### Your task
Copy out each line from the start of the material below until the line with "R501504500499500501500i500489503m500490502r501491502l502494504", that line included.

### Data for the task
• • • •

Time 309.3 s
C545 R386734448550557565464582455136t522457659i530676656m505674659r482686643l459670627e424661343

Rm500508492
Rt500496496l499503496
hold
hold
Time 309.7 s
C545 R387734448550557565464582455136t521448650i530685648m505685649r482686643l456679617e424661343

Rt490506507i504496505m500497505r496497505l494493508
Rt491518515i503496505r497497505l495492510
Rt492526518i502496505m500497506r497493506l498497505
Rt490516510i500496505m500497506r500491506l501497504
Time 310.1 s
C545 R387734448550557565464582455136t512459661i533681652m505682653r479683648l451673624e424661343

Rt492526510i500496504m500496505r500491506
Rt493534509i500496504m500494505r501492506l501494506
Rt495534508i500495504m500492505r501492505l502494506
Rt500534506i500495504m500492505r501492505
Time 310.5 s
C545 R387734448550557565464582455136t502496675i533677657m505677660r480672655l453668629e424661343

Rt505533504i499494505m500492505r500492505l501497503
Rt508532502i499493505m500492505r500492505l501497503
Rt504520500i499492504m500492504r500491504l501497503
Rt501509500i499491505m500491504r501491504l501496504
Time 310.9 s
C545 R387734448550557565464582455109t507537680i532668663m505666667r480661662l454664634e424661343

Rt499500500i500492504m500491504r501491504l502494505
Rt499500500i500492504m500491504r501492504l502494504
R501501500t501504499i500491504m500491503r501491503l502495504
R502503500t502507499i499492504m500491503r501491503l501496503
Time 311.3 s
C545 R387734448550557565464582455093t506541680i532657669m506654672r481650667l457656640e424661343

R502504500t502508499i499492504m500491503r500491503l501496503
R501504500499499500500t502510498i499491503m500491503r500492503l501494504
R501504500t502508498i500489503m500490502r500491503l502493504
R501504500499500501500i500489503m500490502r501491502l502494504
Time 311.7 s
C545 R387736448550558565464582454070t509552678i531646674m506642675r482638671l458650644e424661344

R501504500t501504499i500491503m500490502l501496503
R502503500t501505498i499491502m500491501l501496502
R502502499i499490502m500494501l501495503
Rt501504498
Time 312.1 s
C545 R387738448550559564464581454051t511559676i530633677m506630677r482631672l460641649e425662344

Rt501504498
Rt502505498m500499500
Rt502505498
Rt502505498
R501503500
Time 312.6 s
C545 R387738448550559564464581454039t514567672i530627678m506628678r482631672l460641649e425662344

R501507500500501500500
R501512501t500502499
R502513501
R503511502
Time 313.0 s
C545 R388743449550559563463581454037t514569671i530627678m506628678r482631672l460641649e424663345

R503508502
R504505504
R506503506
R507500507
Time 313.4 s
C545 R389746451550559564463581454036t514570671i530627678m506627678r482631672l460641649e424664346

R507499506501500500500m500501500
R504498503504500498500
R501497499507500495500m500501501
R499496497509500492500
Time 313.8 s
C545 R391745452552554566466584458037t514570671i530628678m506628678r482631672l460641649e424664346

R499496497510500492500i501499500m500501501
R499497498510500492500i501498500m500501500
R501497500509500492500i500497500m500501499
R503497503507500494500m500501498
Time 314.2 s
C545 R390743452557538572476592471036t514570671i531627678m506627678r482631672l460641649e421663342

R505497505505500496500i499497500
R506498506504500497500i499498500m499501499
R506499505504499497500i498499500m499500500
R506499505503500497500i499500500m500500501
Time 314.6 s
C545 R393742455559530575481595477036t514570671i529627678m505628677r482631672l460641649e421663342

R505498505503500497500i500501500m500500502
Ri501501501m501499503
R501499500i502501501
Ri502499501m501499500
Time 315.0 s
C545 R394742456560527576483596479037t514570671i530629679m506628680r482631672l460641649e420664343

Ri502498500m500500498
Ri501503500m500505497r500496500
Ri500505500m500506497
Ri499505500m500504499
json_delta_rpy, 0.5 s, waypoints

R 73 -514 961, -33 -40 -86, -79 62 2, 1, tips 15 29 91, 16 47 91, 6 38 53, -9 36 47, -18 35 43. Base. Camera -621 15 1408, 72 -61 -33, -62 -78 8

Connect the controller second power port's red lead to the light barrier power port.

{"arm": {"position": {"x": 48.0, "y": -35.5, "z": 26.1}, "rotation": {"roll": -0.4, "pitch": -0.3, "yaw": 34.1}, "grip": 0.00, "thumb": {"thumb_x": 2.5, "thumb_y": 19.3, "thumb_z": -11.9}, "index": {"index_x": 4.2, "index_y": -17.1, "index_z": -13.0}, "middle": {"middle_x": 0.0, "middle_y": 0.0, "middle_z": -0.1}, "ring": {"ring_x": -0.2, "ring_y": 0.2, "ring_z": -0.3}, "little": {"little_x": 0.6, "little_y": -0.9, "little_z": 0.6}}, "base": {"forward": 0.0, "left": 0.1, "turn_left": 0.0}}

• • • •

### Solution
Time 309.3 s
C545 R386734448550557565464582455136t522457659i530676656m505674659r482686643l459670627e424661343

Rm500508492
Rt500496496l499503496
hold
hold
Time 309.7 s
C545 R387734448550557565464582455136t521448650i530685648m505685649r482686643l456679617e424661343

Rt490506507i504496505m500497505r496497505l494493508
Rt491518515i503496505r497497505l495492510
Rt492526518i502496505m500497506r497493506l498497505
Rt490516510i500496505m500497506r500491506l501497504
Time 310.1 s
C545 R387734448550557565464582455136t512459661i533681652m505682653r479683648l451673624e424661343

Rt492526510i500496504m500496505r500491506
Rt493534509i500496504m500494505r501492506l501494506
Rt495534508i500495504m500492505r501492505l502494506
Rt500534506i500495504m500492505r501492505
Time 310.5 s
C545 R387734448550557565464582455136t502496675i533677657m505677660r480672655l453668629e424661343

Rt505533504i499494505m500492505r500492505l501497503
Rt508532502i499493505m500492505r500492505l501497503
Rt504520500i499492504m500492504r500491504l501497503
Rt501509500i499491505m500491504r501491504l501496504
Time 310.9 s
C545 R387734448550557565464582455109t507537680i532668663m505666667r480661662l454664634e424661343

Rt499500500i500492504m500491504r501491504l502494505
Rt499500500i500492504m500491504r501492504l502494504
R501501500t501504499i500491504m500491503r501491503l502495504
R502503500t502507499i499492504m500491503r501491503l501496503
Time 311.3 s
C545 R387734448550557565464582455093t506541680i532657669m506654672r481650667l457656640e424661343

R502504500t502508499i499492504m500491503r500491503l501496503
R501504500499499500500t502510498i499491503m500491503r500492503l501494504
R501504500t502508498i500489503m500490502r500491503l502493504
R501504500499500501500i500489503m500490502r501491502l502494504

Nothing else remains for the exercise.